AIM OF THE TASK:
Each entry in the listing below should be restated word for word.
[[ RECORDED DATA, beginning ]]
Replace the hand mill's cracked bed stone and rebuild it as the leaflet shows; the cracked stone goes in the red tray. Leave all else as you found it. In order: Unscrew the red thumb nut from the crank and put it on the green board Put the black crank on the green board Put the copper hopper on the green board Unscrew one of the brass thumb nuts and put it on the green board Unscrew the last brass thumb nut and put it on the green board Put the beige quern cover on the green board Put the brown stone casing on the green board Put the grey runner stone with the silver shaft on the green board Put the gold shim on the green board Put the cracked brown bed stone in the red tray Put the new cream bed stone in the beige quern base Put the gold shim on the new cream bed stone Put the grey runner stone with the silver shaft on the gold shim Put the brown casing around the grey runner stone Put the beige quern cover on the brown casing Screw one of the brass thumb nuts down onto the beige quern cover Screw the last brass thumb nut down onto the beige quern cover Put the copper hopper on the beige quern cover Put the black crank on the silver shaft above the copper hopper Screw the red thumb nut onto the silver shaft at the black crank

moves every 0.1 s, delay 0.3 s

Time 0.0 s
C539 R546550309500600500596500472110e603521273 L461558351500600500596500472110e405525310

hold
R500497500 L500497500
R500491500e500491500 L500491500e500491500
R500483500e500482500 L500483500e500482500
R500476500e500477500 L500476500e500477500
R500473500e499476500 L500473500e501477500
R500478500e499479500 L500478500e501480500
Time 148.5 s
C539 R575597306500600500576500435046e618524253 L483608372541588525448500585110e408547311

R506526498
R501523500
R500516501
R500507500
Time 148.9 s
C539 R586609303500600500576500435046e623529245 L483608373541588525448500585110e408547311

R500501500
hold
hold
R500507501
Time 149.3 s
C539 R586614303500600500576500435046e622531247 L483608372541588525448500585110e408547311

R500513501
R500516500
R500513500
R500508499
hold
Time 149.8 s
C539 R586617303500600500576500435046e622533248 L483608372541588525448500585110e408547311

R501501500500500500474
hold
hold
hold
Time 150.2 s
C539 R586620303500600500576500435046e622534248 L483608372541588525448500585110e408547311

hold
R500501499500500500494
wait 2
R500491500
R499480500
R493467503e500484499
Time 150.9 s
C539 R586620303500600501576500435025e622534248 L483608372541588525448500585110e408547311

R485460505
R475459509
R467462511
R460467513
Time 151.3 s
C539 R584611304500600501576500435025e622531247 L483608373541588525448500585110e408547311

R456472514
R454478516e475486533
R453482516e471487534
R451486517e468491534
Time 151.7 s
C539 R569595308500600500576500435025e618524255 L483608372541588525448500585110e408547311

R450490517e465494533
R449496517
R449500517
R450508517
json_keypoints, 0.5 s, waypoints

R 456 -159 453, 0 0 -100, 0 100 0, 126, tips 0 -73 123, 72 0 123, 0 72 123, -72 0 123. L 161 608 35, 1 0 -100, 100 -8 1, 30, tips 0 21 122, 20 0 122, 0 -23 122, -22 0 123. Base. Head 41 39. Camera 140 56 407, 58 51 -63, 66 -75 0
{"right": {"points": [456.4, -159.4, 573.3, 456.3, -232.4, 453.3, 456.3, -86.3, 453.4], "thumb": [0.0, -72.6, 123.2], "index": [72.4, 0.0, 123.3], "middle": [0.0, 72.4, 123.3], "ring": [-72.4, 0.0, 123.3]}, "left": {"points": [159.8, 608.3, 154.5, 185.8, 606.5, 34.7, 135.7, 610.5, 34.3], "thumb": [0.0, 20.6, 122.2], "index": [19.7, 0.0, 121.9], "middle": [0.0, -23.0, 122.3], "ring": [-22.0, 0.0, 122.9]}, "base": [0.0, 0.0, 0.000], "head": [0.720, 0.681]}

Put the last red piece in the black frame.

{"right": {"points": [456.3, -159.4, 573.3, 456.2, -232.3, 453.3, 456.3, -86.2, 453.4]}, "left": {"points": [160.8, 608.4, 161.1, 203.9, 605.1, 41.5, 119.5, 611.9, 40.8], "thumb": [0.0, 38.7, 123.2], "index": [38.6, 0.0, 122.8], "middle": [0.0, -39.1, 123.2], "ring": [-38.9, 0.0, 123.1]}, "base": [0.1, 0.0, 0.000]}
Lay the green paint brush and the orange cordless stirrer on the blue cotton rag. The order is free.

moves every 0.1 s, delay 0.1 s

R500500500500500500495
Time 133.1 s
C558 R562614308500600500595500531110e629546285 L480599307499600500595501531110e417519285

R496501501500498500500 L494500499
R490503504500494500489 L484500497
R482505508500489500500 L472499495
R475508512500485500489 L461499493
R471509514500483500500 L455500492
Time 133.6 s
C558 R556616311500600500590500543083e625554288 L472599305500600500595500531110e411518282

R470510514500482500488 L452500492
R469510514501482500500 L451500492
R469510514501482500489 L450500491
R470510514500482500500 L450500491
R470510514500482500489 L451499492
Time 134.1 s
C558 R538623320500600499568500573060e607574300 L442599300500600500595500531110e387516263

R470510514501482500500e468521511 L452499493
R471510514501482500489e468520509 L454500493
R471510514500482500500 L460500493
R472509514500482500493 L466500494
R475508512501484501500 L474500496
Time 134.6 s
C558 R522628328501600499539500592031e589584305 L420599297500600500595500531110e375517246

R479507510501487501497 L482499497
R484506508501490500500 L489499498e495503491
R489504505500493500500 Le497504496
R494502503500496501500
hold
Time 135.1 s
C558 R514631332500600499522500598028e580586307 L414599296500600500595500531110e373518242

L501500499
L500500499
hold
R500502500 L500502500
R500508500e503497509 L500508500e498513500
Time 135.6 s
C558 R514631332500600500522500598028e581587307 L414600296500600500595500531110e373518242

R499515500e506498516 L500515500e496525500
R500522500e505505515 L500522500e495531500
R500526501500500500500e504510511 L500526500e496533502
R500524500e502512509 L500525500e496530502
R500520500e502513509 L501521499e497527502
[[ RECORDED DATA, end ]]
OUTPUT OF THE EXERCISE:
Replace the hand mill's cracked bed stone and rebuild it as the leaflet shows; the cracked stone goes in the red tray. Leave all else as you found it. In order: Unscrew the red thumb nut from the crank and put it on the green board Put the black crank on the green board Put the copper hopper on the green board Unscrew one of the brass thumb nuts and put it on the green board Unscrew the last brass thumb nut and put it on the green board Put the beige quern cover on the green board Put the brown stone casing on the green board Put the grey runner stone with the silver shaft on the green board Put the gold shim on the green board Put the cracked brown bed stone in the red tray Put the new cream bed stone in the beige quern base Put the gold shim on the new cream bed stone Put the grey runner stone with the silver shaft on the gold shim Put the brown casing around the grey runner stone Put the beige quern cover on the brown casing Screw one of the brass thumb nuts down onto the beige quern cover Screw the last brass thumb nut down onto the beige quern cover Put the copper hopper on the beige quern cover Put the black crank on the silver shaft above the copper hopper Screw the red thumb nut onto the silver shaft at the black crank

moves every 0.1 s, delay 0.3 s

Time 0.0 s
C539 R546550309500600500596500472110e603521273 L461558351500600500596500472110e405525310

hold
R500497500 L500497500
R500491500e500491500 L500491500e500491500
R500483500e500482500 L500483500e500482500
R500476500e500477500 L500476500e500477500
R500473500e499476500 L500473500e501477500
R500478500e499479500 L500478500e501480500
Time 148.5 s
C539 R575597306500600500576500435046e618524253 L483608372541588525448500585110e408547311

R506526498
R501523500
R500516501
R500507500
Time 148.9 s
C539 R586609303500600500576500435046e623529245 L483608373541588525448500585110e408547311

R500501500
hold
hold
R500507501
Time 149.3 s
C539 R586614303500600500576500435046e622531247 L483608372541588525448500585110e408547311

R500513501
R500516500
R500513500
R500508499
hold
Time 149.8 s
C539 R586617303500600500576500435046e622533248 L483608372541588525448500585110e408547311

R501501500500500500474
hold
hold
hold
Time 150.2 s
C539 R586620303500600500576500435046e622534248 L483608372541588525448500585110e408547311

hold
R500501499500500500494
wait 2
R500491500
R499480500
R493467503e500484499
Time 150.9 s
C539 R586620303500600501576500435025e622534248 L483608372541588525448500585110e408547311

R485460505
R475459509
R467462511
R460467513
Time 151.3 s
C539 R584611304500600501576500435025e622531247 L483608373541588525448500585110e408547311

R456472514
R454478516e475486533
R453482516e471487534
R451486517e468491534
Time 151.7 s
C539 R569595308500600500576500435025e618524255 L483608372541588525448500585110e408547311

R450490517e465494533
R449496517
R449500517
R450508517
json_keypoints, 0.5 s, waypoints

R 456 -159 453, 0 0 -100, 0 100 0, 126, tips 0 -73 123, 72 0 123, 0 72 123, -72 0 123. L 161 608 35, 1 0 -100, 100 -8 1, 30, tips 0 21 122, 20 0 122, 0 -23 122, -22 0 123. Base. Head 41 39. Camera 140 56 407, 58 51 -63, 66 -75 0
{"right": {"points": [456.4, -159.4, 573.3, 456.3, -232.4, 453.3, 456.3, -86.3, 453.4], "thumb": [0.0, -72.6, 123.2], "index": [72.4, 0.0, 123.3], "middle": [0.0, 72.4, 123.3], "ring": [-72.4, 0.0, 123.3]}, "left": {"points": [159.8, 608.3, 154.5, 185.8, 606.5, 34.7, 135.7, 610.5, 34.3], "thumb": [0.0, 20.6, 122.2], "index": [19.7, 0.0, 121.9], "middle": [0.0, -23.0, 122.3], "ring": [-22.0, 0.0, 122.9]}, "base": [0.0, 0.0, 0.000], "head": [0.720, 0.681]}

Put the last red piece in the black frame.

{"right": {"points": [456.3, -159.4, 573.3, 456.2, -232.3, 453.3, 456.3, -86.2, 453.4]}, "left": {"points": [160.8, 608.4, 161.1, 203.9, 605.1, 41.5, 119.5, 611.9, 40.8], "thumb": [0.0, 38.7, 123.2], "index": [38.6, 0.0, 122.8], "middle": [0.0, -39.1, 123.2], "ring": [-38.9, 0.0, 123.1]}, "base": [0.1, 0.0, 0.000]}
Lay the green paint brush and the orange cordless stirrer on the blue cotton rag. The order is free.

moves every 0.1 s, delay 0.1 s

R500500500500500500495
Time 133.1 s
C558 R562614308500600500595500531110e629546285 L480599307499600500595501531110e417519285

R496501501500498500500 L494500499
R490503504500494500489 L484500497
R482505508500489500500 L472499495
R475508512500485500489 L461499493
R471509514500483500500 L455500492
Time 133.6 s
C558 R556616311500600500590500543083e625554288 L472599305500600500595500531110e411518282

R470510514500482500488 L452500492
R469510514501482500500 L451500492
R469510514501482500489 L450500491
R470510514500482500500 L450500491
R470510514500482500489 L451499492
Time 134.1 s
C558 R538623320500600499568500573060e607574300 L442599300500600500595500531110e387516263

R470510514501482500500e468521511 L452499493
R471510514501482500489e468520509 L454500493
R471510514500482500500 L460500493
R472509514500482500493 L466500494
R475508512501484501500 L474500496
Time 134.6 s
C558 R522628328501600499539500592031e589584305 L420599297500600500595500531110e375517246

R479507510501487501497 L482499497
R484506508501490500500 L489499498e495503491
R489504505500493500500 Le497504496
R494502503500496501500
hold
Time 135.1 s
C558 R514631332500600499522500598028e580586307 L414599296500600500595500531110e373518242

L501500499
L500500499
hold
R500502500 L500502500
R500508500e503497509 L500508500e498513500
Time 135.6 s
C558 R514631332500600500522500598028e581587307 L414600296500600500595500531110e373518242

R499515500e506498516 L500515500e496525500
R500522500e505505515 L500522500e495531500
R500526501500500500500e504510511 L500526500e496533502
R500524500e502512509 L500525500e496530502
R500520500e502513509 L501521499e497527502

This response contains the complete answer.